Nous sommes à deux mois de l'affaire de la Bastille ; tous les esprits sont encore dans l'ivresse de la victoire : elle fait le texte de tous les discours, de tous les refrains, de toutes les professions de foi ; c'est question d'amour-propre individuel, car chacun l'a prise, ou du moins le prétend. Les journalistes patriotes n'ont pas d'assez emphatiques hyperboles pour fêter ce grand jour ; ouvrons l'Ami du Peuple : « O Français ! peuple libre et frivole, ne pressentirez-vous donc jamais les malheurs qui vous menacent ? vous endormirez-vous toujours sur les bords de l'abîme ?

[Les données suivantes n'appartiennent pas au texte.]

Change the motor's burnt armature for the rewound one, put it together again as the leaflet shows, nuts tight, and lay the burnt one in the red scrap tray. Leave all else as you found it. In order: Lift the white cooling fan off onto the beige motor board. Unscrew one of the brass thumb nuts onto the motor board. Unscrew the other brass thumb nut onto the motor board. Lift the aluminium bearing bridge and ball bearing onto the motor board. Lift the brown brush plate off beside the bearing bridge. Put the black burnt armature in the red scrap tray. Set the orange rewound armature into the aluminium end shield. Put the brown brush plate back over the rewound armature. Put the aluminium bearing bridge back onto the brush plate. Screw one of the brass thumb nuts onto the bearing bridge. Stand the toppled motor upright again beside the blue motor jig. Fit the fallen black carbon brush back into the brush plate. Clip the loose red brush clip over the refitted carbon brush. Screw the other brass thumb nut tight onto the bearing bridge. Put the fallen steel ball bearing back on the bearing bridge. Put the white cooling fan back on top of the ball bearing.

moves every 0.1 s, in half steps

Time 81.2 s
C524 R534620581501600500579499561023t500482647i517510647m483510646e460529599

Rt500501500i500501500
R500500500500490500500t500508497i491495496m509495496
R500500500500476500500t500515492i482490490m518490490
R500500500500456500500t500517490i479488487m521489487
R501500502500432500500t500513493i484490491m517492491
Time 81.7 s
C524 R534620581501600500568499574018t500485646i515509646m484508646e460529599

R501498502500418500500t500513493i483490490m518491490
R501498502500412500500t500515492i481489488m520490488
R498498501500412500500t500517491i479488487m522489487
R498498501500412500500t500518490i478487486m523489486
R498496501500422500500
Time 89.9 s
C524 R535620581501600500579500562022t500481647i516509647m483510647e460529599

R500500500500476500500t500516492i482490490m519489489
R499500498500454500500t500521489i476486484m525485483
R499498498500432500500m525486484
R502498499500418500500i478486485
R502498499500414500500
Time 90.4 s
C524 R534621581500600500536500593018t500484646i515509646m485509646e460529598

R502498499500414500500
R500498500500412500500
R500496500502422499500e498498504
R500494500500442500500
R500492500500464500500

« Grâce au peu de vues de ceux qui tenaient les rênes du gouvernement, à la lâcheté des ennemis de l'État, à un concours d'événements inattendus, vous avez rompu vos fers, vous avez les armes à la main... Mais au lieu de sentir que votre indépendance actuelle est l'ouvrage des conjonctures, vous en faites honneur à votre sagesse, à votre courage ; la vanité vous aveugle ; et, dans l'ivresse d'un faux triomphe, vous laissez vos perfides ennemis renouer tranquillement les fils de leur trame odieuse. » (L'Ami du Peuple, N° 8.) Croit-on que ce soit généralement avec de telles paroles qu'on s'attire les applaudissements des triomphateurs ? Ce serait tenir bien peu compte de tout ce que nous avons vu nous-mêmes au lendemain de victoires beaucoup moins importantes. En vérité, si ce Marat est un démagogue, c'est au moins un démagogue d'une trempe nouvelle, qui prend le contre-pied de ce qu'ont fait tous les autres. A quoi cet étrange système le conduit-t-il ? Je ne sais encore ; mais poursuivons nos investigations, voyons s'il persistera. [360]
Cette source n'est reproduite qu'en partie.